Iwata confirmed that Nintendo won’t offer new games in January or February and apologized for this, but said “Nintendo takes seriously its responsibility to offer a steady stream of new titles in the very early days of a new platform to establish a good lineup of software.” Why the delay? Because, says Iwata, “We firmly believe we have to offer quality experiences when we release new titles.” No argument there.


What’s coming between spring and summer? Iwata identified several titles: Game & Wario, Wii Fit U, Pikmin 3, LEGO City Undercover and The Wonderful 101. But don’t get too excited: These were originally slated to hit by March.
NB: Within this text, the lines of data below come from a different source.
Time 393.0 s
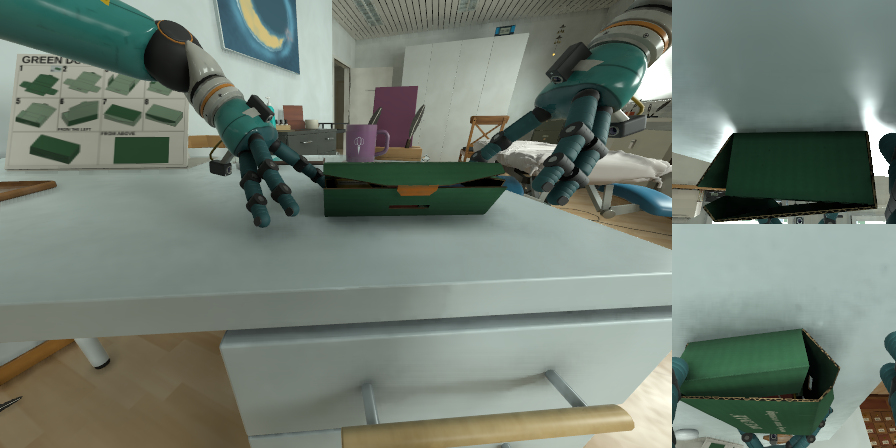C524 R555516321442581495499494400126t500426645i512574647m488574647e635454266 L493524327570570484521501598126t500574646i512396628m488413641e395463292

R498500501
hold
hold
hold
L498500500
We also caught another glimpse of Bayonetta 2 (as well as the female protagonist’s backside), heard a bit about Super Smash Bros. U and why it’ll probably be a while before we see it (screens at E3), and then Iwata talked about, well, a bunch of stuff we already knew was in the offing: a new unnamed Super Mario game by the team that developed the Super Mario Galaxy and Super Mario 3D Land platformers, a new Mario Kart racer (both set to be playable at E3) and a new Wii Party game (Iwata showed video of someone shaking a Wii U GamePad to roll dice as well as two players using a GamePad like a mini-foosball table).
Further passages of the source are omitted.